Preface

I got my start with HBase in the fall of 2008. It was a young project then, released only in the preceding year. As early releases go, it was quite capable, although not without its fair share of embarrassing warts. Not bad for an Apache subproject with fewer than 10 active committers to its name! That was the height of the NoSQL hype. The term NoSQL hadn’t even been presented yet but would come into common parlance over the next year. No one could articulate why the idea was important—only that it was important—and everyone in the open source data community was obsessed with this concept. The community was polarized, with people either bashing relational databases for their foolish rigidity or mocking these new technologies for their lack of sophistication.

The people exploring this new idea were mostly in internet companies, and I came to work for such a company—a startup interested in the analysis of social media content. Facebook still enforced its privacy policies then, and Twitter wasn’t big enough to know what a Fail Whale was yet. Our interest at the time was mostly in blogs. I left a company where I’d spent the better part of three years working on a hierarchical database engine. We made extensive use of Berkeley DB, so I was familiar with data technologies that didn’t have a SQL engine. I joined a small team tasked with building a new data-management platform. We had an MS SQL database stuffed to the gills with blog posts and comments. When our daily analysis jobs breached the 18-hour mark, we knew the current system’s days were numbered.

After cataloging a basic set of requirements, we set out to find a new data technology. We were a small team and spent months evaluating different options while maintaining current systems. We experimented with different approaches and learned firsthand the pains of manually partitioning data. We studied the CAP theorem and eventual consistency—and the tradeoffs. Despite its warts, we decided on HBase, and we convinced our manager that the potential benefits outweighed the risks he saw in open source technology.
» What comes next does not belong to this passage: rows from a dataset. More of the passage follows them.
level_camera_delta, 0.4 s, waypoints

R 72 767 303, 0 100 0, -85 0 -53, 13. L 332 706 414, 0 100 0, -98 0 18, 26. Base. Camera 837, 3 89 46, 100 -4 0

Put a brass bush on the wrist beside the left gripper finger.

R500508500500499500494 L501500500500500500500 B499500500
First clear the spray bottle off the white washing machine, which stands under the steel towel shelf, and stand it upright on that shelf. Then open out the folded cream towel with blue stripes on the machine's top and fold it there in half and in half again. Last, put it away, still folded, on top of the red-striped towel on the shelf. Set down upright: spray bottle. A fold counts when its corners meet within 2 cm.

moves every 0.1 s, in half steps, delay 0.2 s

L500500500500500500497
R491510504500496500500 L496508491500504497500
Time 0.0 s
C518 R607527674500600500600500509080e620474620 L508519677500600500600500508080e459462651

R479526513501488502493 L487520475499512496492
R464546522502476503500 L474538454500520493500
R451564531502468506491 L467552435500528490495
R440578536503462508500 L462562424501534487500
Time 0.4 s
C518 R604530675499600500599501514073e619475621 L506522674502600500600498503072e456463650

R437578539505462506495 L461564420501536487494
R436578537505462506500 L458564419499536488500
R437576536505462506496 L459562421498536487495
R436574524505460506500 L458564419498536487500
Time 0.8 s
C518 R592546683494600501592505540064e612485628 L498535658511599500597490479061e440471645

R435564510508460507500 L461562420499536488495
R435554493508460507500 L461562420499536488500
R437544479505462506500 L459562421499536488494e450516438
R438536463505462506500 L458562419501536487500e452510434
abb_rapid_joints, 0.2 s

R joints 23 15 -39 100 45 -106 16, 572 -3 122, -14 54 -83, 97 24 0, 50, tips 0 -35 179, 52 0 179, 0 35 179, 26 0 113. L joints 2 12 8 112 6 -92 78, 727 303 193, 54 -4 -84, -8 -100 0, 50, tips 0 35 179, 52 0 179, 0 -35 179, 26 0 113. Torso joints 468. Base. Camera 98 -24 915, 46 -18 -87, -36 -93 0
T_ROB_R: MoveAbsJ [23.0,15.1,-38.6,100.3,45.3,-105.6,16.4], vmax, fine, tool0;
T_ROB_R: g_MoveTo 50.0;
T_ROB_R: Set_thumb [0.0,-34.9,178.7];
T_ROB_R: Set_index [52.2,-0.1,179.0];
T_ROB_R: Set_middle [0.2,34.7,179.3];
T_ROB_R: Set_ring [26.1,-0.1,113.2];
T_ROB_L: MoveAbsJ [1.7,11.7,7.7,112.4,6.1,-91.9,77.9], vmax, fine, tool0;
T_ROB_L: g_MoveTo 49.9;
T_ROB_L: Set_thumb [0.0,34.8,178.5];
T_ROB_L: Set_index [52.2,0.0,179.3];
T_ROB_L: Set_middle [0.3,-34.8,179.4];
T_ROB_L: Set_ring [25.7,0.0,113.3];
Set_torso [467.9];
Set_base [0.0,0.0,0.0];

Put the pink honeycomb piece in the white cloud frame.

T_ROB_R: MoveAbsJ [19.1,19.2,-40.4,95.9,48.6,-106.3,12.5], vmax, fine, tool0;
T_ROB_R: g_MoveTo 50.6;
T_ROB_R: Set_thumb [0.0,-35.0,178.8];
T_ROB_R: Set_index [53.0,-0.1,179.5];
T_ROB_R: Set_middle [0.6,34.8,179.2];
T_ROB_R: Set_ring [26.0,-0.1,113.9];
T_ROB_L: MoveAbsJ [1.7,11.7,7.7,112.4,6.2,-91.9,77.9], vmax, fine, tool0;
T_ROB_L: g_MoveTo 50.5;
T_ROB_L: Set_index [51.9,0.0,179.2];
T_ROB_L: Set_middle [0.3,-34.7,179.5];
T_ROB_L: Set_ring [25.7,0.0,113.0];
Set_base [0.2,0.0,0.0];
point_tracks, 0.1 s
I’d played a bit with Hadoop at home but had never written a real MapReduce job. I’d heard of HBase but wasn’t particularly interested in it until I was in this new position. With the clock ticking, there was nothing to do but jump in. We scrounged up a couple of spare machines and a bit of rack, and then we were off and running. It was a .NET shop, and we had no operational help, so we learned to combine bash with rsync and managed the cluster ourselves.

I joined the mailing lists and the IRC channel and started asking questions. Around this time, I met Amandeep. He was working on his master’s thesis, hacking up HBase to run on systems other than Hadoop. Soon he finished school, joined Amazon, and moved to Seattle. We were among the very few HBase-ers in this extremely Microsoft-centric city. Fast-forward another two years...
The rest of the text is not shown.